The record in the Hoelscher case discloses the prisoner was only nineteen years of age. No record was made pursuant to the present requirements of Rule 1-11. The order book recitals that the prisoner Hoelscher knew the nature and consequences of the crime of which he was charged were mere generalities not conclusive against the positive statement of facts in his petition.

When a prisoner is merely advised that he has a constitutional right to a trial by jury without more, he is not thereby sufficiently informed to enter his plea knowingly and understandingly. The law on included offenses has been in the books so long and is so well understood that it can hardly be said it is one of the "intricacies" of the law. It seems to me that the opinion by Mr. Justice Black in Von Moltke v.
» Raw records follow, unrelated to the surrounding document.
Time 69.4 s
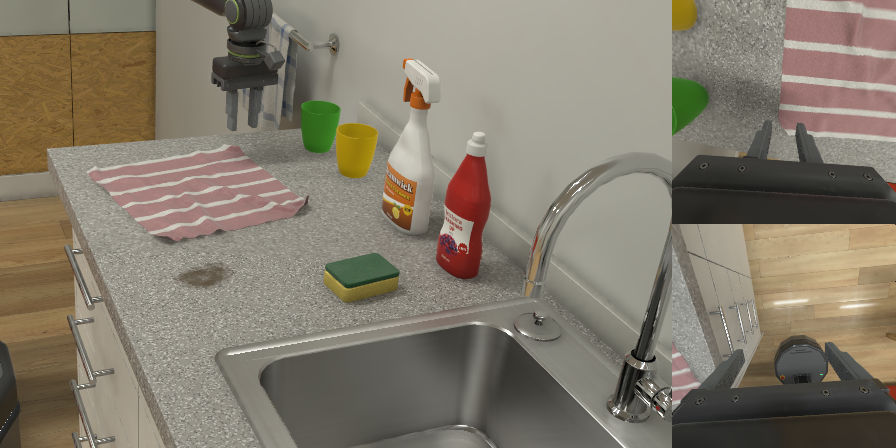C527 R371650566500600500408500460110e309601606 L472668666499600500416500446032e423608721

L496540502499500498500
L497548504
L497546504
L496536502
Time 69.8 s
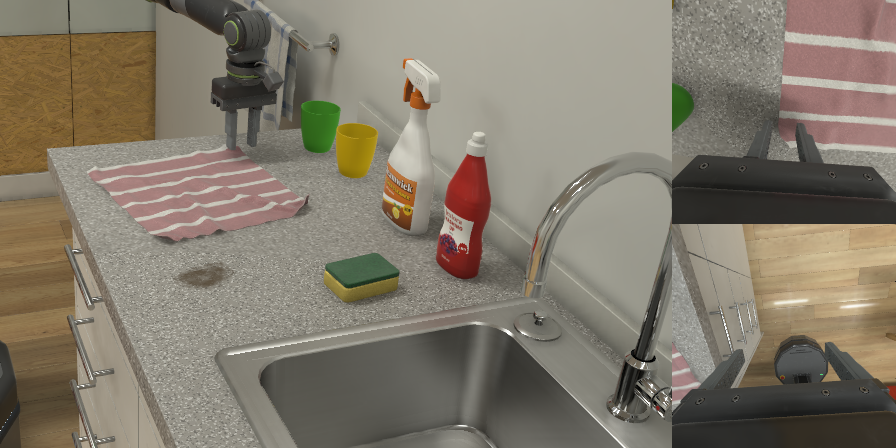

Gillies (1948), 332 U.S. 708, 68 S. Ct. 316, 92 L. Ed. 309, correctly laid down the test for a plea of guilty to be made *587 understandingly, as follows: "To be valid such waiver must be made with an apprehension of the nature of the charges, the statutory offenses included within them, the range of allowable punishments thereunder, possible defenses to the charges and circumstances in mitigation thereof, and all other facts essential to a broad understanding of the whole matter."

But in the appeal at bar I concur in the reversal of the judgment for the reason that the proceedings had under Rule 1-11 show he was informed of the amount of fine and term of imprisonment for the plea of guilty on the charge of forgery. What the prisoner complains about is the failure of the court on its own motion to inform him when the forgery judgment would begin to be served. The prisoner made no request on this, and he knew he was on parole and had violated it. I know of no precedent which requires a trial court on his own motion to instruct a prisoner as to when he shall begin to serve his sentence. If the prisoner had asked, and the court had misinformed him, a different question would be presented. The fact that the prisoner may have been under misapprehension as to the effect of the parole statutes did not make the plea voidable.

Therefore, I concur in the reversal of the judgment.

NOTE. — Reported in 130 N.E.2d 226.

NOTES

[1] Any prisoner who has been sentenced and committed to the Indiana State Prison, Indiana Women's Prison or the Indiana Reformatory, and has been released upon parole therefrom and while at large upon such parole said prisoner shall commit another crime and upon conviction thereof shall be sentenced anew to one of the institutions named herein, said prisoner shall be subject to serve the second sentence after the first sentence is served or annulled and the second sentence is to commence from the termination of his or her liability upon the first or former sentence. Acts 1947, ch. 61, § 1, p. 205, being § 9-2250, Burns' 1942 Repl. (1953 Cum. Supp.).